The cities of Portland and San Francisco have experimented with the de-criminalization of personal drug use. I suspect rehab services are liberally offered and not accepted; that is part of the disease. The optics that follow this in these downtowns are depressing and affecting the behavior of many non-addicted people. Substance Abuse not uncommonly leads to psychological aberrancy and criminal behavior. The root cause needs to be addressed—no argument—but the crime remains very real affecting strangers, people we know, the costs and access to products, the costs of insurance, not to mention violent crimes within and outside that community. Short of incarceration for what you can catch them at, if the user has little to lose, what tangible thing is to be done to shift that behavior? Forcing people to change is not something for which we can proudly demonstrate our succeses.

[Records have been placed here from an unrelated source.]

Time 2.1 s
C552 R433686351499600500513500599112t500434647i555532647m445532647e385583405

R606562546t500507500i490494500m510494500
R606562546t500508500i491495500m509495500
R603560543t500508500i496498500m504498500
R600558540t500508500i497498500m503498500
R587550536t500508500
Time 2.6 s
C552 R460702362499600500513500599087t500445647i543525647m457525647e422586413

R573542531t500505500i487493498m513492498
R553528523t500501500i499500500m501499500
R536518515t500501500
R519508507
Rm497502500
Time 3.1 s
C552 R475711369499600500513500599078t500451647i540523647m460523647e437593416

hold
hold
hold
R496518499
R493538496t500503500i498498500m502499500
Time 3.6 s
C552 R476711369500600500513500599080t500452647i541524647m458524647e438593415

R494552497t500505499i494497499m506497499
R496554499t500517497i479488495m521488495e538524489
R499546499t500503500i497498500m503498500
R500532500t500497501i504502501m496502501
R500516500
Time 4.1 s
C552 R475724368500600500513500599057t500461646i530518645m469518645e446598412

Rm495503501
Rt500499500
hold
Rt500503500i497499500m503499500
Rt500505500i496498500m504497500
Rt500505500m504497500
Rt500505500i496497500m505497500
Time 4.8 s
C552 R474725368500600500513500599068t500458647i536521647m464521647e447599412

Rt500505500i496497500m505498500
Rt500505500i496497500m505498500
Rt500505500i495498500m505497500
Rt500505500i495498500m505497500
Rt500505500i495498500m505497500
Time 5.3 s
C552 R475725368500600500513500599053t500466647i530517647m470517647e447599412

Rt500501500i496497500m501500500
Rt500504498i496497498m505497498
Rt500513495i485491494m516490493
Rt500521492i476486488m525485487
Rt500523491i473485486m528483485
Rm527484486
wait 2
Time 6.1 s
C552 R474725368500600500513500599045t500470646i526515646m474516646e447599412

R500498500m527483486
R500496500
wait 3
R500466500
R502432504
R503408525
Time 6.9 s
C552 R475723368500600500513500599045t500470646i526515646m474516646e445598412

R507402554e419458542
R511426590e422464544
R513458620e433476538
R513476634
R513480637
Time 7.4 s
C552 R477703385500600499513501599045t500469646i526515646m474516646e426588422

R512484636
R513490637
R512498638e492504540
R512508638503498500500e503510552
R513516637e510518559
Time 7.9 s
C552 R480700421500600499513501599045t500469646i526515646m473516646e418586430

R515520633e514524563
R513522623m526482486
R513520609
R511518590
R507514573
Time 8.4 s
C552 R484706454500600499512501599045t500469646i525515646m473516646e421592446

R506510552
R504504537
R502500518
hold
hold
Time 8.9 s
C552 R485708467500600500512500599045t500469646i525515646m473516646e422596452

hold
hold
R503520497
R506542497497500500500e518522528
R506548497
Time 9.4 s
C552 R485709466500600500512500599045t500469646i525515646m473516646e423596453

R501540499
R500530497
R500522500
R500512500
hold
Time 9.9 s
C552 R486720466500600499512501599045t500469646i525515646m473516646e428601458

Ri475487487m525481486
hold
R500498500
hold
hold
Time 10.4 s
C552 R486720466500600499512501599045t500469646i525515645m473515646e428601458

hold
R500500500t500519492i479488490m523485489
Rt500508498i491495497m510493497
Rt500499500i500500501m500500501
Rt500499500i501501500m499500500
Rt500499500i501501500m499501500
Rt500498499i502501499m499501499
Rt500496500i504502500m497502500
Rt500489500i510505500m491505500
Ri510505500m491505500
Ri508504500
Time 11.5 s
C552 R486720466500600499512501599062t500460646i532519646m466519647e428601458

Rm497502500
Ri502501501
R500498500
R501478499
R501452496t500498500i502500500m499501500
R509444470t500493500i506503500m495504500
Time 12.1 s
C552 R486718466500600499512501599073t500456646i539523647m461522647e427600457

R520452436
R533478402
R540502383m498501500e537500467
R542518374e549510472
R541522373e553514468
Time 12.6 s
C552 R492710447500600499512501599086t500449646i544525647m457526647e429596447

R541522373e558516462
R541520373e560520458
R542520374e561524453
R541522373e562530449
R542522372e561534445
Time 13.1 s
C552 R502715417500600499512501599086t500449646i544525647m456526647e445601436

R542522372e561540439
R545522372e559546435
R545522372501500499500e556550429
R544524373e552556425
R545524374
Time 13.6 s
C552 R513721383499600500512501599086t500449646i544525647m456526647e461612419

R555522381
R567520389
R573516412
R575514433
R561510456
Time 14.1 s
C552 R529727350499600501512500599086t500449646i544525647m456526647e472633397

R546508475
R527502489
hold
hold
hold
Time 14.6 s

Many of the points made about Appalachia are those consistent with poverty in general which is not a regional problem. There is poverty everywhere. Each state gets allocations from the Feds to support Medicaid with an intended goal of supporting the poor. Depending on the year and state, 30-50% of pediatric care in the United States is delivered to Medicaid eligible patients. Think about that. Medicare* is the last rung of medical insurance before you fall into the pit of “let the buyer beware” and cobbled together charity care —-or no care at all except for the Emergency Room. Kingsolver discusses the loss of a generation who are orphaned, with not enough food, no counseling or only that available in schools that are in turn, underfunded. This is not just Appalachia, it is a third to a half the youth in the USA. That speaks poorly for our current priorities not to mention for our future.
* In Washington state, a family of four qualifies for Medicaid if its annual income is less than $40,000.